Humans are not the only ones prone to psychedelic chemicals found in magic mushrooms. “Zombie scars” – under the influence of a parasitic fungus – have re-emerged in West Virginia to infect their peers, and now scientists have a better understanding of how it happens.
Researchers from the University of West Virginia recently saw the return of these strange creatures, which are infected with a fungus called Massospora. According to a study published in the journal PLOS Pathogens, the fungus manipulates insects to unconsciously open up other scars, and transmits the disease quickly to create a zombie-type army.
When a male cicada is infected by Massospora, researchers have found that it cuts off its wings like a female, a well-known breeding call. This behavior attracts healthy male cycles, facilitating the spread of the fungus, which contains chemicals including psilocinin, found in hallucinogenic mushrooms.
Just how the disease manipulates its host and spreads is only the most recent discovery after decades of research on Massospora. The findings show the parasite’s functions, in part, as a sexually transmitted infection.
“Essentially, cicadas are urging others to become infected because their healthy counterparts are interested in agreeing,” co-author Brian Lovett, a postdoctoral researcher with Davis College of Agriculture, said. Natural Resources and Design, said in a week-long press release. “Bioactive compounds can manipulate insects to stay awake and continue to transmit the pathogen for longer.”
The infected research team returned to southeastern Virginia earlier this year. While periodic scars only appear every 13 or 17 years, time is distributed in different places, making it easier for researchers to study their behavior.
The researchers described the details of the fungus process as “a disturbing display of the proportions of the B-horror film.” The spores eat away at the genitals, butts and abdomens of the cycads until they eventually fall out, replacing them with fungal spores – a brutal process for insects, which have passed just over a decade underground.
Cyclades begin to rot, but instead of dying immediately, they fly around it and infect others. Because of the brain’s ability to control infection, insects seem to behave as if nothing is wrong.
Lovett described the process as wearing “away like rubber on a pencil.” Fungi are similar to rabies – they both “teach living insects to make their offerings,” the researchers said – in a process called active host transmission, which is a form of “biological puppets.”
“Since we are also insect-like animals, we like to think we have full control over our decisions and take our free will as a fact,” Lovett said. “But when these pathogens infect cicadas, it’s very clear that the pathogen is leveraging the behavior of the cicada to force it to do things that are not in the interest of the cicada but are very much in the interest of the cicada. pathogen. “
Lovett and his co-author, Matthew Kasson, an associate professor of plant pathology and mycology, first discovered the psychoactive compounds in Massospora-infected cicadas last year. But so far, it is not yet clear how an infection occurs.

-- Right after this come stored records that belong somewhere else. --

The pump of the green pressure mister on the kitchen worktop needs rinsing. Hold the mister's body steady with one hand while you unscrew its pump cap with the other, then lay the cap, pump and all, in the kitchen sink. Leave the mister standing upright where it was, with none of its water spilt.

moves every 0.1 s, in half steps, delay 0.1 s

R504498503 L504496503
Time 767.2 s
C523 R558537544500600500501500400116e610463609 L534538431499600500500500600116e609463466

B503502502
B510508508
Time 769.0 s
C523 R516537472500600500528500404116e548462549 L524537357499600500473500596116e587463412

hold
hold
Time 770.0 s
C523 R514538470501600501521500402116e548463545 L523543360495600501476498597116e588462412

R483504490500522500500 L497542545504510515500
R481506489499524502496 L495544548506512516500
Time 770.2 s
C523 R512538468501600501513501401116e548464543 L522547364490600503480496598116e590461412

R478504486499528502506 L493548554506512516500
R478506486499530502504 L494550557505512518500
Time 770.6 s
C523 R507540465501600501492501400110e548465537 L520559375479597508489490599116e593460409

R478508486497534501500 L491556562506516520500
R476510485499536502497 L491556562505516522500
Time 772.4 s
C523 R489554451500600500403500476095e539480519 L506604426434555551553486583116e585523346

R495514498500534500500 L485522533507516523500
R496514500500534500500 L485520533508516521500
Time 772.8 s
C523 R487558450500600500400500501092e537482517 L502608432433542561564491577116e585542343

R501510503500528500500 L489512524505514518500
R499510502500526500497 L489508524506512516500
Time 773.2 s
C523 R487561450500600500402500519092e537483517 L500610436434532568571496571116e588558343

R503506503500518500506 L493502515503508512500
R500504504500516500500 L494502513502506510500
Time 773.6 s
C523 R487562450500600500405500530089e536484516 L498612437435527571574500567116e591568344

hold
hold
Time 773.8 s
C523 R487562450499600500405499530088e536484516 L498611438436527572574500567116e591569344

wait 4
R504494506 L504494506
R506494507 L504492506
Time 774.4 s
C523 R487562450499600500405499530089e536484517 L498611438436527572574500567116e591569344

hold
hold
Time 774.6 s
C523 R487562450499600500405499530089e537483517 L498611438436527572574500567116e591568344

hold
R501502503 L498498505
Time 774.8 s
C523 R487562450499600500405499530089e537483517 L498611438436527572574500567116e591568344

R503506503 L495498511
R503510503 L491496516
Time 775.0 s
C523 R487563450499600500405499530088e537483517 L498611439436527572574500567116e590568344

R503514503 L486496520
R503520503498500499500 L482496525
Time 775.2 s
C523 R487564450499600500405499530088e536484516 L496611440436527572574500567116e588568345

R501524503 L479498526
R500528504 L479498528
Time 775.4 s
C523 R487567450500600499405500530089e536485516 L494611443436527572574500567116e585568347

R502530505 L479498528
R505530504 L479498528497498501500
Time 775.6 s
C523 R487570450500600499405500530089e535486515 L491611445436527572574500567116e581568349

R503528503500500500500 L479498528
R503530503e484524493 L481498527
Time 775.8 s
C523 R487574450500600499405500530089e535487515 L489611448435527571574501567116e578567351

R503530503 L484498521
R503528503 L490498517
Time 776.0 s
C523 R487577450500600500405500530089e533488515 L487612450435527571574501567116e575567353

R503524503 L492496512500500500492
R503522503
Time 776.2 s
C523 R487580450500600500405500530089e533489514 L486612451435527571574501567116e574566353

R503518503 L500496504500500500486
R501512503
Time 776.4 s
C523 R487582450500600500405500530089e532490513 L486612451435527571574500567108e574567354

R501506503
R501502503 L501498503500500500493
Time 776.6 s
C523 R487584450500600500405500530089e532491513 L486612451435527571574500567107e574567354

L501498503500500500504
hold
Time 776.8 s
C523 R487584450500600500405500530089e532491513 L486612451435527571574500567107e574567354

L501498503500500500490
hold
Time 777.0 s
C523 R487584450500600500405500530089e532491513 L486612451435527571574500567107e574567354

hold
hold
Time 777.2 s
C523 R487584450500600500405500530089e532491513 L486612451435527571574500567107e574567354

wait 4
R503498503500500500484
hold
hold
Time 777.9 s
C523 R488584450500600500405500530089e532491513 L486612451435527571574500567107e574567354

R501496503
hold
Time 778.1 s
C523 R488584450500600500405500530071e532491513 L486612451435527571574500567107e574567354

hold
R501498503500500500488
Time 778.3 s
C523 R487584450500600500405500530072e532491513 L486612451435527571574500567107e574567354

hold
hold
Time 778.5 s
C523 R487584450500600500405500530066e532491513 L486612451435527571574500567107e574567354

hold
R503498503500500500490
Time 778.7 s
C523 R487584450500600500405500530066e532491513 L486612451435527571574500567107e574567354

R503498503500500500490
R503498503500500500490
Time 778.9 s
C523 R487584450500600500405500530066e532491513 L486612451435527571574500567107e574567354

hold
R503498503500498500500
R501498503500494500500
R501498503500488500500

Researchers are unsure when in their life cycle they encounter fungi. It is possible that cycad nymphs may encounter Massospora before leaving the ground after 17 years to begin in adults, or in their underground path, before feeding on the roots for 17 years. .
“The fungus can more or less wait within its host for the next 17 years until something wakes up, perhaps a hormone hormone, where it is possibly dormant and asymptomatic in the ziga host. its, “Kasson said.
But, there is no need to be worried about being infected by zombies. Unlikeor , these zombie scars are generally harmless to humans, the researchers said.
“They’re very docile,” Lovett said. “You can walk right up to one, pick it up to see if it has the fungus (white to yellow plug on the back) and put it down. They’re by no means big pests. They’re a really quirky insect. interesting that he has developed a strange lifestyle. ”
Due to their relatively slow reproduction rate, the fungus does not present a major threat to the zygote population. But scientists are still hoping to find out how the pathogen developed, and how it may be evolving to continue the terrorism of other insect species.